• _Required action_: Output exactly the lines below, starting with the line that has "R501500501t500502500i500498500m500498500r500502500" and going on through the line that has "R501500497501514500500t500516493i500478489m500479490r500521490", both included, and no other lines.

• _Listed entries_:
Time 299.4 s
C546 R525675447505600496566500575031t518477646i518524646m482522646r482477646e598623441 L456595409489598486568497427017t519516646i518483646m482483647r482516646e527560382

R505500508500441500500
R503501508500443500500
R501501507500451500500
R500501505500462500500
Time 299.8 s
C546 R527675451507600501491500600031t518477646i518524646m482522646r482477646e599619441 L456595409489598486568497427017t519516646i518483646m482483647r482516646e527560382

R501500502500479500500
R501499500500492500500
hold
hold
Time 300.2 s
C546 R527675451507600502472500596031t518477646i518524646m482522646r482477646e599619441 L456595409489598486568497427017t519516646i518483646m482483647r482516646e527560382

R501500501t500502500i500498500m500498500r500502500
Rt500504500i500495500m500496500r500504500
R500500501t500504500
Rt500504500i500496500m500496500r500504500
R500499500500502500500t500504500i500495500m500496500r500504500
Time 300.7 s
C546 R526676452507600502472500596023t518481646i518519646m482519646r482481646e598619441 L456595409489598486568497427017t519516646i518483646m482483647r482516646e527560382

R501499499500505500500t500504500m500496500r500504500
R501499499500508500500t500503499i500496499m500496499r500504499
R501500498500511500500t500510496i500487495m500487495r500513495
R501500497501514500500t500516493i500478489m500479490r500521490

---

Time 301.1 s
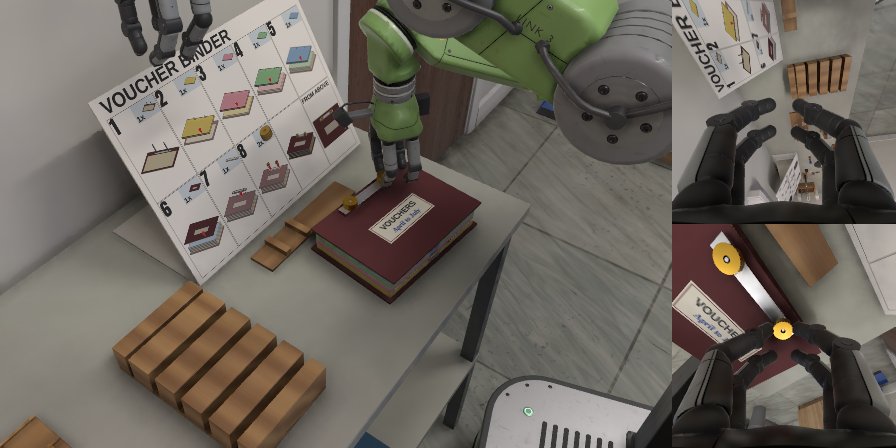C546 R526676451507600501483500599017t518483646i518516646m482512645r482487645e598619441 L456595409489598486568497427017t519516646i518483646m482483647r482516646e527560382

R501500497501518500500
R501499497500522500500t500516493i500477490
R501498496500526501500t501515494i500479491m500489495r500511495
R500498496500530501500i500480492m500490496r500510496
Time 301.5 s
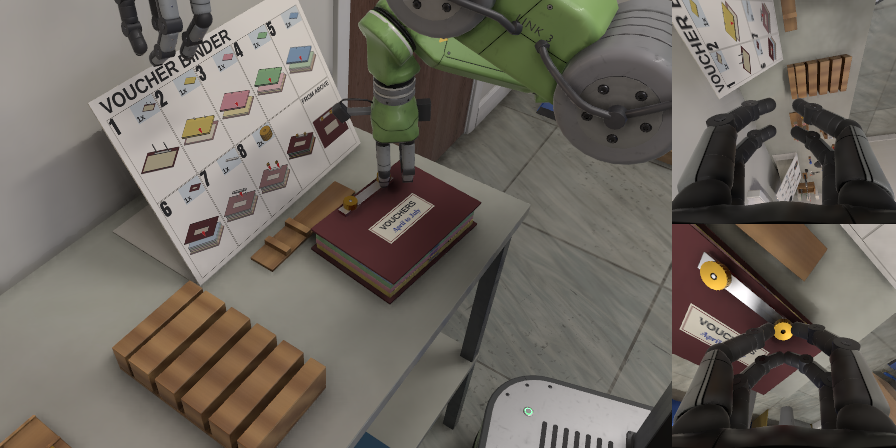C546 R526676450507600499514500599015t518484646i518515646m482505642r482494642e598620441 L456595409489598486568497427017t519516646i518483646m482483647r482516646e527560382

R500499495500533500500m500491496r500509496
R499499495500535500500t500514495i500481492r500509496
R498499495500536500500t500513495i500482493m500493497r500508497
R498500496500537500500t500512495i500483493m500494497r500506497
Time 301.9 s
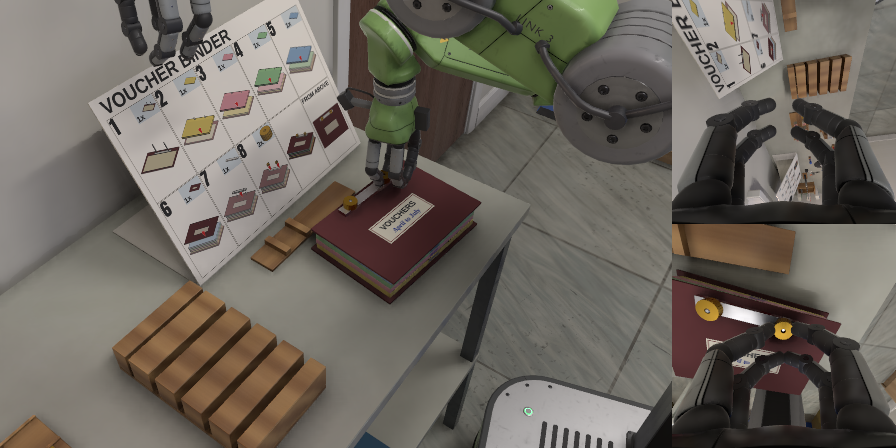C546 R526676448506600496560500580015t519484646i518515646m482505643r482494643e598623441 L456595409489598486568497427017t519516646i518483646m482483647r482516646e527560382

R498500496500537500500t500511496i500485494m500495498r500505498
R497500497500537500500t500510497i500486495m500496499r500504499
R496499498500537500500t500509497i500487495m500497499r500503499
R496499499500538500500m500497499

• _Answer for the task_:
R501500501t500502500i500498500m500498500r500502500
Rt500504500i500495500m500496500r500504500
R500500501t500504500
Rt500504500i500496500m500496500r500504500
R500499500500502500500t500504500i500495500m500496500r500504500
Time 300.7 s
C546 R526676452507600502472500596023t518481646i518519646m482519646r482481646e598619441 L456595409489598486568497427017t519516646i518483646m482483647r482516646e527560382

R501499499500505500500t500504500m500496500r500504500
R501499499500508500500t500503499i500496499m500496499r500504499
R501500498500511500500t500510496i500487495m500487495r500513495
R501500497501514500500t500516493i500478489m500479490r500521490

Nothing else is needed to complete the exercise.